As so many youngsters, Bob had a paper route when he was young. He even received a prize for delivering the most newspapers. The prize was a trip to the air show in Cleveland (3 hours and 20 minutes from Buffalo). He was in awe! A love for airplanes and flying gripped him. Soon, he was hanging around the Buffalo airport, watching the planes depart and arrive.  Fortunately, in coming years, he was able to attend several more air shows as well and became a pilot in WW2.

From the time he was a youngster in grammar school he wanted to become a bacteriologist. He wanted to study tropical diseases notably African diseases.  Perhaps he was influenced by hearing about missionary work in Africa at St. James. 

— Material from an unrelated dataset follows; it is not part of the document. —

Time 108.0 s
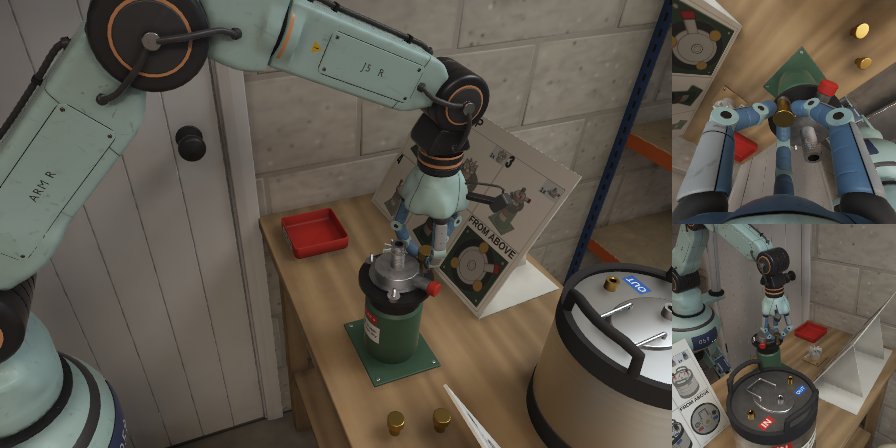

Dad said one of the nicest gifts he ever got was his first chemistry set, and yes, he did have a few explosions in his basement. This is what got him interested in science. He was always sad because his parents never really understood his love for science. They discouraged him from going into it, but after his graduation from Michigan they finally relented. I do not think Dad ever got over their disappointment from them. They would always ask why he could not be like his older brother, Lavern, who became a Catholic priest, and this haunted him. On the other hand, Kris remembers Anna, introducing Bob at John’s funeral, saying “and this is our son, Doctor Robert Kieber.” She made a big deal about it. Our perception of our parent’s views of us may not always be correct!

BENNETT HIGH SCHOOL 1933- 1937. Today, Bennett is known as the Lewis J. Bennett High School of Innovative Technology. It is located in an impressive Georgian Revival building, at 2855 Main Street, about a mile from Bob’s home on East Amherst Street. Designed by George Crimi, who used Buckingham Palace as a model, it was built in 1926. “There is no more eloquent architectural statement of the dignity of education anywhere in town.” (Francis R. Kowsky, “Reading Buildings in Buffalo,” in Building Buffalo: Buildings From Books, Books From Buildings, Buffalo & Erie County Public Library, Buffalo NY 2017, p. 61)

Robert developed his love for sports during this time. He lettered in Track, and perhaps other sports as well, since I remember him saying that he practiced a different sport each season. He had an offer to play professional hockey, but turned it down because his father, John, did not want him to be a pro hockey player. Instead, Bob went to University of Michigan.  Years later, when his grandson was playing hockey, he said that he thought hockey was a game of chance, rather than skill.  Bob never followed the professional leagues on TV.    

AT Bennett high, Bob organized a student strike in the cafeteria becasue the school had made a new rule that you couldn’t drink from the water fountain if you didn’t buy lunch, HE was then put on McCarthy’s watch list as a communist. When he tried to get clearance for the federal government years later, he found out he was on the watch list.                                                 

He and Lert would make Dagwood sandwiches in the evenings when they were studying. Watching his own sons consume large quantities of food, Bob had stories about how much he and Lert would eat as teenagers. And, yes, there are recipes for Dagwood Sandwiches online today!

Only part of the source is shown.